1. komponenta

Lecture type	Total
Lectures	30
Exercises	15

* Load is given in academic hour (1 academic hour = 45 minutes)

COURSE OBJECTIVES:
Define, derive and analyze generation, propagation and basic characteristics of seismic surface waves in multilayered media. Derive and analyze dispersion of surface waves from seismograms and calculate group velocity in 3-layered model using e.g. Matlab. Describe the importance of introduction of lateral inhomogeneities in the theory of propagation of seismic waves.
COURSE CONTENT:
1. Introductory lecture.
2. Seismic surface waves.
3. Rayleigh equation.
4. Propagation and dispersion of seismic surface waves (Rayleigh waves) in vertical
heterogeneous (multilayered) medium (the Thomson-Haskell method)-1st part.
5. Propagation and dispersion of seismic surface waves (Rayleigh waves) in vertical
heterogeneous (multilayered) medium (the Thomson-Haskell method)-2nd part.
6. Propagation and dispersion of seismic surface waves (Rayleigh waves) in vertical
heterogeneous (multilayered) medium (the Thomson-Haskell method)-3rd part.
7. Propagation and dispersion of seismic surface waves (Love waves) in vertical
heterogeneous (multilayered) medium (the Thomson-Haskell method).
8. Periodic equation-discussion.
9. Propagation and dispersion of seismic surface waves in vertical heterogeneous
(multilayered) medium (the generalized matrix method).
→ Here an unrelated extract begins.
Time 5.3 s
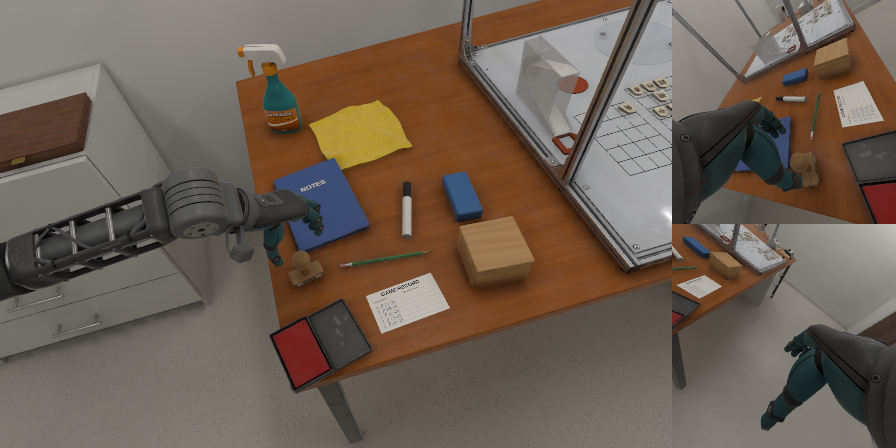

Periodic equation.
10. Determination of eigenvalues and eigenfunctions of surface waves in layered
media.
11. Propagation of surface waves in laterally heterogeneous medium-1st part.
12. Propagation of surface waves in laterally heterogeneous medium-2nd part.
13. Propagation of surface waves in laterally heterogeneous medium-3rd part.
14. Effect of irregular interfaces on propagation of seismic waves-1st part.
15. Effect of irregular interfaces on propagation of seismic waves-2nd part.
LEARNING OUTCOMES:
After completion the course Seismology III the student should be able to:
describe the generation and characteristics of seismic surface waves,
define the boundary conditions and derive the equation of propagation of seismic waves in vertically heterogeneous layered media (using two methods: the Thomson-Haskell and the matrix method),
analyze and compare the dispersion of seismic surface waves for different models,
distinguish the propagation of seismic waves in vertically and laterally heterogeneous medium,
define equations describing the propagation of seismic waves in laterally heterogeneous medium.
LEARNING MODE:
Lectures and exercises attendance, study of notes and literature. Equation derivation and example analysis.
TEACHING METHODS:
Lectures and discussion, derivation of equations. Independent solving of exercises concerning the surface wave dispersion.
METHODS OF MONITORING AND VERIFICATION:
Homework and oral exam.
TERMS FOR RECEIVING THE SIGNATURE:
Solved two homework assignments (students must write reports and present their work in front of their colleagues) and two problems
EXAMINATION METHODS:
Oral exam-the final mark is weighted average of marks from homework (30 %) and oral exam (70 %).

1. COMPULSORY LITERATURE:
   Aki, K., P.G. Richards: Quantitative Seismology, 2nd Ed., University Science Books, Sansalito, California 2002.
   Sato, H., M. C. Fehler: Seismic Wave Propagation and Scattering in the Heterogeneous Earth, Springer Verlag, Berlin 1997.
   Stein, S. & Wysession: An introduction to Seismology, Earthquakes and Earth Structure, Blackwell Publ. 2003
2. Sato, H., M. C. Fehler: Seismic Wave Propagation and Scattering in the Heterogeneous Earth, Springer Verlag, Berlin 1997.
3. Stein, S. & Wysession: An introduction to Seismology, Earthquakes and Earth Structure, Blackwell Publ. 2003.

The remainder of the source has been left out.